The UK is best understood as a "managed democracy" where there are nominally elections, but the government decides who will constitute its voting population, what they are allowed to say, and now whether they will be allowed to acquit people the government decides it would prefer to punish.

  • Molitor5901 6 hours ago

    Agreed, and I am reminded that Putin once called Russia a "managed democracy." I may not always agree, but I am very glad America has the first, fifth, sixth, and seventh amendments, among others. This tactic by the British government is absurd and offensive to freedom. What I find more baffling, but perhaps I am narrowly thinking about it, is how much the British people are letting it happen. I am not political, but if anyone tried to take our rights under the Bill of Rights, or declared an emergency to cancel elections, I will be in the streets with, I hope, literally every one else.

    Some things are just too critical to a free and fair nation, and jury trials are right up there.

    • beAbU 6 hours ago

      There are functioning democracies out there without jury trials.
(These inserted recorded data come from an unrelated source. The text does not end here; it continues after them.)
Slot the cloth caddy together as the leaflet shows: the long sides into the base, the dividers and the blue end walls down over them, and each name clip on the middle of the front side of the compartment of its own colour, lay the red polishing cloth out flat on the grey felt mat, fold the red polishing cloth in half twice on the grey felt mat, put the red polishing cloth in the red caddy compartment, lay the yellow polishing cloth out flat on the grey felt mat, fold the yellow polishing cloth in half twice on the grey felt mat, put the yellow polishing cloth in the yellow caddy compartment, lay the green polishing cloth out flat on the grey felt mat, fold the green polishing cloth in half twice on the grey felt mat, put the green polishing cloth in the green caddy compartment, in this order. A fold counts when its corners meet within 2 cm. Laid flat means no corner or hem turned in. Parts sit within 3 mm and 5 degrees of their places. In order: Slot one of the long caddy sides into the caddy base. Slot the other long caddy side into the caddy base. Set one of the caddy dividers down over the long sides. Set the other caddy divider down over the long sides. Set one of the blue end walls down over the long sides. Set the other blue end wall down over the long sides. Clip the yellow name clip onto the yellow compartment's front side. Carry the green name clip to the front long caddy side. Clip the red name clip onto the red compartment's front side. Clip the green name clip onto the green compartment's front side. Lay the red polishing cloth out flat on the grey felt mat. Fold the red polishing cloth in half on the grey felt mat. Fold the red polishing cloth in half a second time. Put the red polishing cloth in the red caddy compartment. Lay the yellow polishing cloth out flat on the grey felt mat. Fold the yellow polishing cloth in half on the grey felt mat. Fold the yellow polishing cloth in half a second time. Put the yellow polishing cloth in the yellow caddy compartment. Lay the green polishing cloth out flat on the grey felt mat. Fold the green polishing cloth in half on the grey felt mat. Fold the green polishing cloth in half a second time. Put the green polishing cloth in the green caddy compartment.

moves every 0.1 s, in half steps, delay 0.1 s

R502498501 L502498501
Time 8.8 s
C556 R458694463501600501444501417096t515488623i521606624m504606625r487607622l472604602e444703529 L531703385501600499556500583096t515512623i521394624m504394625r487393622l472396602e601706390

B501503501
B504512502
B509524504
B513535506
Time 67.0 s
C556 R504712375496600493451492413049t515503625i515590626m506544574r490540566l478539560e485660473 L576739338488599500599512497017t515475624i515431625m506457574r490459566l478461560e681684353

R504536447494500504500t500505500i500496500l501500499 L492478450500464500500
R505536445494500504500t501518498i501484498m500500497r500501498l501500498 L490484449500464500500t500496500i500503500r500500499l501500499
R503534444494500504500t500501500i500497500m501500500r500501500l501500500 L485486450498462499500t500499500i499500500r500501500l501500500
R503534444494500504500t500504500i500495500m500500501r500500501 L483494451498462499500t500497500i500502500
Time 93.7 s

I would not say it's "critical to a free and fair nation'.

      • stogot 5 hours ago

        The Us has small claims courts right?

  • sgt101 8 hours ago

    Nonsense.

    - voting population? What are you on about? It's everyone older than 18.

    - you are not allowed to say "let's go and kill xxxyyy" or "burn hotel xxxyyy" but more or less you can say anything else. You might get sued if you say "Kier Starmer is an XXXYYY" but possibly not.

    - this is using a system such as the one that operates in many countries - like France. But note: Germany ditched jury trials in 1924...

  • spzb 5 hours ago

    Tell me you know nothing about the UK without telling me you know nothing about the UK.

a24j 3 hours ago

What's the demographics of the people who will replace juries? How does the fate of Underrepresented minorities fare in light of this?

ccppurcell 8 hours ago

GB news!? More sober sources describe it as "considering scrapping" rather than "intends to scrap".

piperswe 8 hours ago

This site obnoxiously tries to instantly give me an "anonymised.io" pop-up, which Fennec thankfully decides to ask me whether I want to visit. Apparently they're some sort of AI-powered marketing thing, whatever that means? Surprisingly wasn't instantly blocked by uBlock Origin.

TheOtherHobbes 8 hours ago

Flagged for the source, which is not reliable.

  • cbeach 5 hours ago

    Unreliable according to whom? Those who find GB News stories politically inconvenient maybe?

dmitrygr 8 hours ago

On one hand, Lee Kuan Yew's memoirs are clear on why jury trials work poorly in multicultural societies. On the other hand, UK judges do not exactly have the best reputation recently, especially on matters of ... criticizing the UK. So ... yeah ... no good options here

  • graemep 8 hours ago

    The UK is a very different society from Singapore.

    Are his objections to jury trials correct in the first place? If they are, then do they apply to the UK? I find it very hard to imagine why multiculturalism should be a problem so can you explain what he thinks they work poorly/.

    the good option is to keep trial by jury.

    • sgt101 8 hours ago

      Unfortunately the system has basically been collapsed by industrial scale theft and fraud, and the impact of covid...

  • sgt101 8 hours ago

    What matters of criticizing the UK? Let's have the specifics to discuss?

a24j 8 hours ago

Wait what?

reify 8 hours ago

[flagged]

  • hackeraccount 5 hours ago

    "NHS, housing, water, gas, electricy" aren't a core part of the government. Justice is.